As the ice melts, the ice pack becomes more mobile, allowing hazards such as ice floes to break away. These ice floes move at high speeds in a dynamic fashion and can cause damage to vessels and man-made structures [
3]. Ice charting is performed by the Canadian Ice Services (CIS) for estimating sea ice concentration and stage of development (which includes floes size information) to make management decisions for ensuring safety and efficient maritime activities in the Canadian Arctic [
4]. CIS uses data from various data sources for the production of ice charts and the development of guidelines for mariners. One of the prominent data sources used for the task of sea ice monitoring is Synthetic Aperture Radar (SAR), which provides high spatial resolution images irrespective of the daylight conditions [
5]. This data is manually interpreted, for which highly skilled personnel are required for the job.

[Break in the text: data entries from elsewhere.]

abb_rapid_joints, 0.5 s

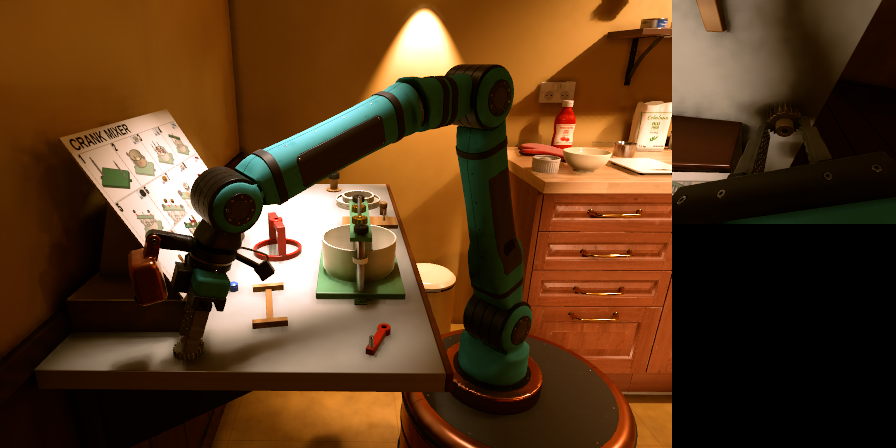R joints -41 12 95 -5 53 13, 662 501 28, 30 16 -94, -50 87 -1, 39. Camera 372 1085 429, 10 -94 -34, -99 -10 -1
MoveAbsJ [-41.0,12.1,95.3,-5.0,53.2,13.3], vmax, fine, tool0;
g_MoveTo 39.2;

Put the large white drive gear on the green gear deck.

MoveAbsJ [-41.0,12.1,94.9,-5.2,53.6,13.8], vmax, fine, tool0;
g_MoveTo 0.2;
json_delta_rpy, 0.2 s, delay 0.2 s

To process the vast volumes of available data in real-time, there is a need for automated methods for ice floe detection. Previous studies [
6,
7,
8,
9,
10,
11] used image processing techniques coupled with traditional machine learning on SAR images for the task of ice–water segmentation and ice floe separation. SAR images usually have intrinsic speckle noise due to the coherent nature of the imaging process [
12]. The presence of this speckle-noise has been identified as a limitation in classification accuracy [
6,
11]. To circumvent this issue, instead of using SAR images, some studies [
13,
14,
15,
16,
17] used data from vessel mounted cameras for identifying ice floes. This approach solves the issue of speckle-noise contamination. However, geometric error compensation is required to tackle the problem of underestimation/overestimation of ice cover caused due to oblique sensor placement [
14]. Information from shipboard sensors is also biased in the sense that the ships prefer to transit through regions with lower ice concentration.

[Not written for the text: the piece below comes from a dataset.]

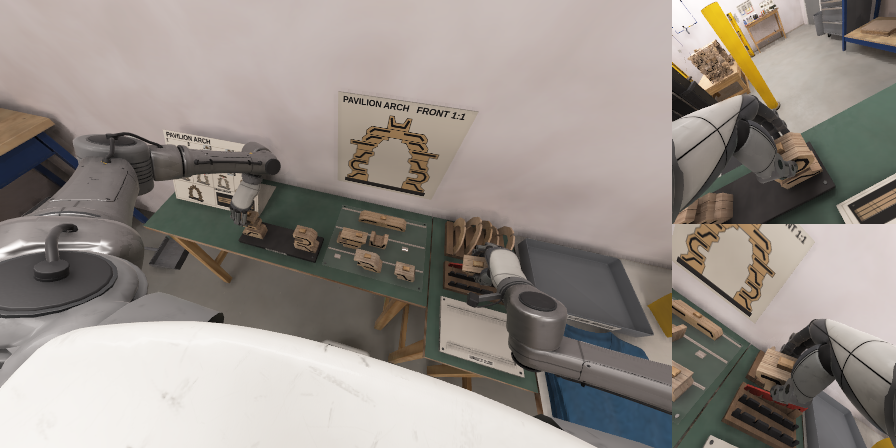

In this paper, we present an end-to-end ResUnet-CRF (RUF)-architecture-based model with a dual loss for ice floe segmentation in SAR images. From the perspective of deep learning, the proposed RUF architecture integrates three main modules: encoder–decoder framework [
18], deep residual connections [
19], and a probabilistic graphical model [
20]. The encoder–decoder framework allows the network to learn the latent space representation of the data. Such networks have been shown to work with image noise for tasks such as image deblurring [
21] and super-resolution [
22]. Hence, such a network was chosen for the present study to aid in dealing with speckle noise typically present in SAR images. Residual connections ease the network training and the conditional random field aids in the refinement of segmentation boundaries. We train our proposed network architecture in an end-to-end manner using a dual loss function. The dual loss [
23] is a combination of BCE and Dice loss.

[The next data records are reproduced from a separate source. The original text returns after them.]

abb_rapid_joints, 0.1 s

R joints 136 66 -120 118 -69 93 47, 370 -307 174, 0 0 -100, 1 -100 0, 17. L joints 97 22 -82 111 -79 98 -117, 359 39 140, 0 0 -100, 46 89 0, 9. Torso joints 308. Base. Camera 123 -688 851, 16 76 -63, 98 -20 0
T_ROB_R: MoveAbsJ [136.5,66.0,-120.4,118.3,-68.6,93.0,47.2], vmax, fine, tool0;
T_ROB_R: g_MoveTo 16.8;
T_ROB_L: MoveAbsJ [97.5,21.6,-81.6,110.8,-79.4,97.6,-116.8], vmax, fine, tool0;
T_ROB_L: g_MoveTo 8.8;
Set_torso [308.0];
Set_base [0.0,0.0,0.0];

Our main contributions are as follows:
We propose a novel encoder–decoder-based deep residual network embedded with a dense probabilistic graphical model for sea ice floe segmentation. To the best of our knowledge, this is the first time such a network has been successfully implemented in the domain of sea ice segmentation.
Passive microwave data does not provide precise information about sea ice concentration (SIC) in low SIC areas with small ice floes due to a coarse resolution and low instrument sensitivity. Our method successfully detects ice floes in SAR images, especially in the regions with less than 20% SIC, which could be important for marine hazard monitoring and wildlife management.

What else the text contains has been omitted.